From the 1960s onwards, something happened which seemed to tell the youth of the day that ‘they need not settle for what their parents once settled for’. A new age had dawned in which young men no longer wanted to dress in the fashion of their fathers (older men) as they once aspired to. The age of the ‘teenager’ had arrived. Young adults wanted to establish their own identities which were emphasised by their own distinctive dress sense, hair-cut styles and preferences of dance and music.
Television was becoming more popular, and corners of the world that had never previously been seen outside the homes of the upper-class or magazine illustrations were being brought into the living rooms of working-class homes. The British television documentary ‘Whicker’s World’ was a series that ran between 1958-94. Alan Whicker informed British society of the many changes taking place around the world; the mushrooming of hippy communes, the ways of the natives in Borneo forests at the other side of the world, a world of mass ‘ban the bomb’ protest and free love witnessed on the streets of San Francisco as hippies handed out flowers to passers-by between smoking a joint or riding a motorcycle down the free-way at 100 mph. Holiday travel shows started to appear on our television screens and the upshot was that this big wide world of ours didn’t seem as restrictive as it once did or beyond one’s imagination to travel.

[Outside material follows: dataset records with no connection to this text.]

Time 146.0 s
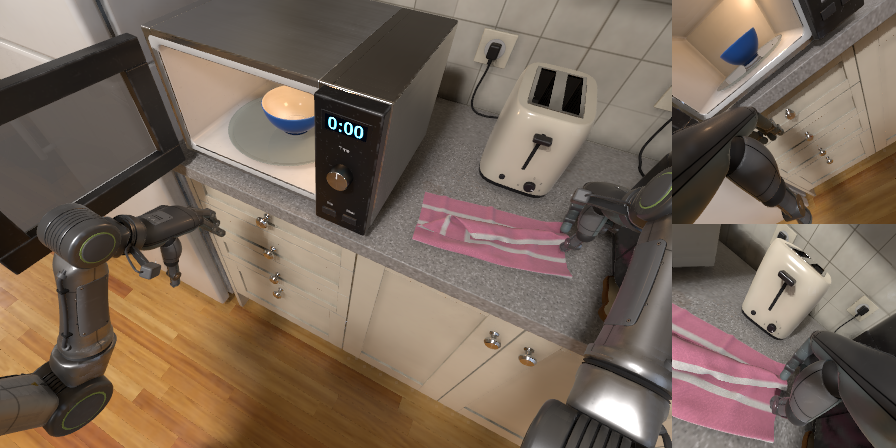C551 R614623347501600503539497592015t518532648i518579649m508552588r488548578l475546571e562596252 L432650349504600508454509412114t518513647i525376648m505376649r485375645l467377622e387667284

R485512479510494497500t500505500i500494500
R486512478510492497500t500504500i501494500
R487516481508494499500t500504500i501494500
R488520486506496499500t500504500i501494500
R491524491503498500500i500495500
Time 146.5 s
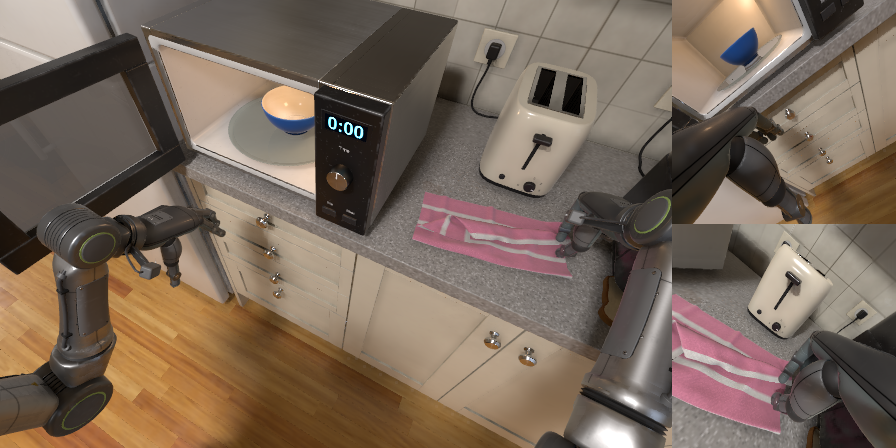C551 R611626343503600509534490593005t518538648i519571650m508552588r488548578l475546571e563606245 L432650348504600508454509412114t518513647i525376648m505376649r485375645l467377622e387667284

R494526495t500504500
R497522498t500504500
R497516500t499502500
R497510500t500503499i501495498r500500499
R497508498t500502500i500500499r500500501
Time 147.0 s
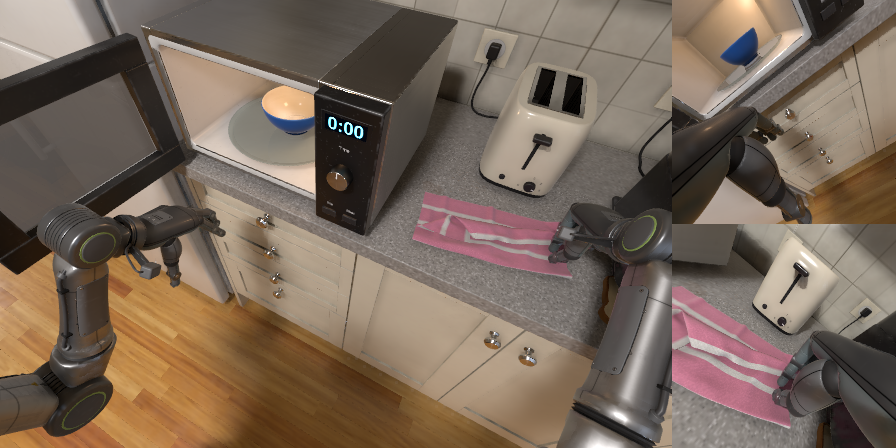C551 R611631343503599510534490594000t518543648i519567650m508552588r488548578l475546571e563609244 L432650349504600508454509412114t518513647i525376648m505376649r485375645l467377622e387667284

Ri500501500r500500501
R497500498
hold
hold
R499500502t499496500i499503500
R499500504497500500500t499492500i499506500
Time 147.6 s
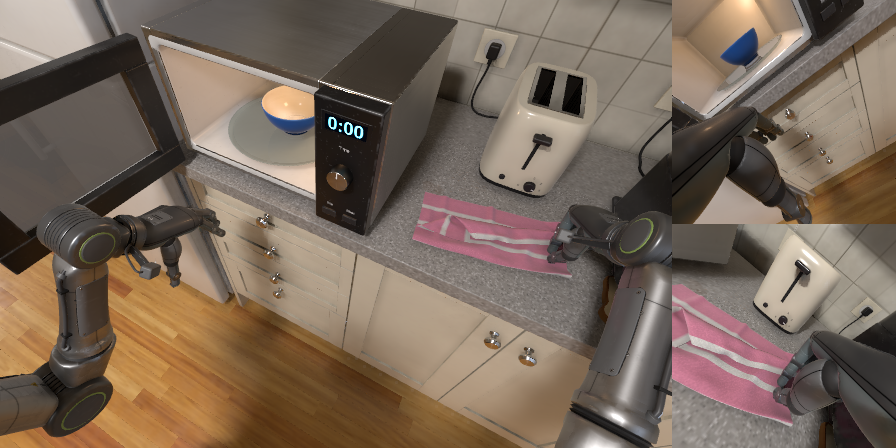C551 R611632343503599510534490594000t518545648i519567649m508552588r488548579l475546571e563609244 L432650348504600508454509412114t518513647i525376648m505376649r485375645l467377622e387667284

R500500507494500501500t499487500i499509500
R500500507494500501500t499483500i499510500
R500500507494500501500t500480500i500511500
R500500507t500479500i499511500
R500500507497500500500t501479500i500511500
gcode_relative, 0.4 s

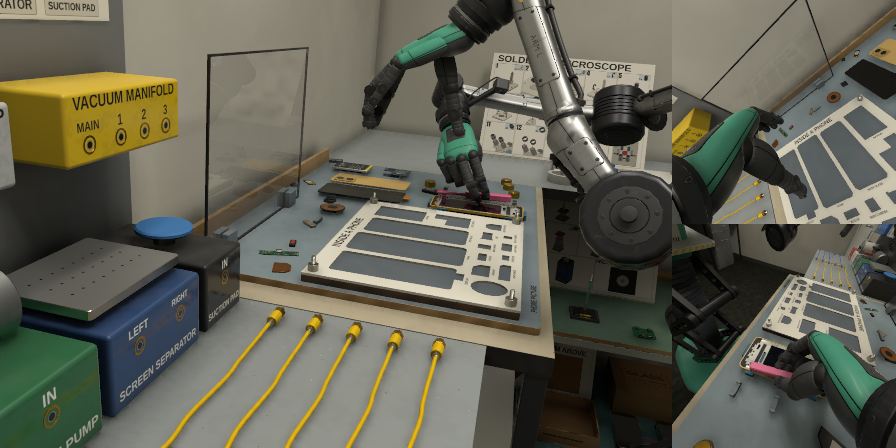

In an age when young men approaching their twentieth year would have one time got married and settled down to start a family, joined the army or found some other way to push the boat out, I decide that I wanted a piece of this worldly action, so I decided to live abroad for a couple of years and to experience a different lifestyle and culture. Because of the amount of compensation I received from a traffic accident as an 11-year-old boy, this intention of mine became possible.
During the early 1960s, Great Britain was rife with racism and what was then defined as ‘colour prejudice’. I was disheartened, verging on sickened, that different cultures couldn’t get on with each other better, so, I emigrated to Canada. Ironically, the new country I’d chosen to explore and live in, along with the rest of the American continent I experienced was much more racist against people of black skin than was the country I had left! The main difference between America and Great Britain was that the white Americans rarely tried to hide their dislike for their black citizens whereas the more socially upper-class British person would tend to be more subtle and covert in their discriminatory practices against black and brown-skinned people.
I will never regret travelling around Canada extensively and seeing parts of the U.S.A. between the ages of 21-23 years that made those couple of years wonderful. Neither do I regret falling in love with the regularity of a Texan putting on and taking off his Stetson. I met so many interesting people who left a lasting impression on me, apart from learning a few important things about my own character in the strengths and faults department.
By the time I’d got rid of my wandering lust and returned to England, I was ready for settling down and starting a family of my own. In terms of needing to travel and see new places, one could say that my wanderlust had faded and I became ready to plant and cultivate my own garden instead of admiring and eating from the gardens of others.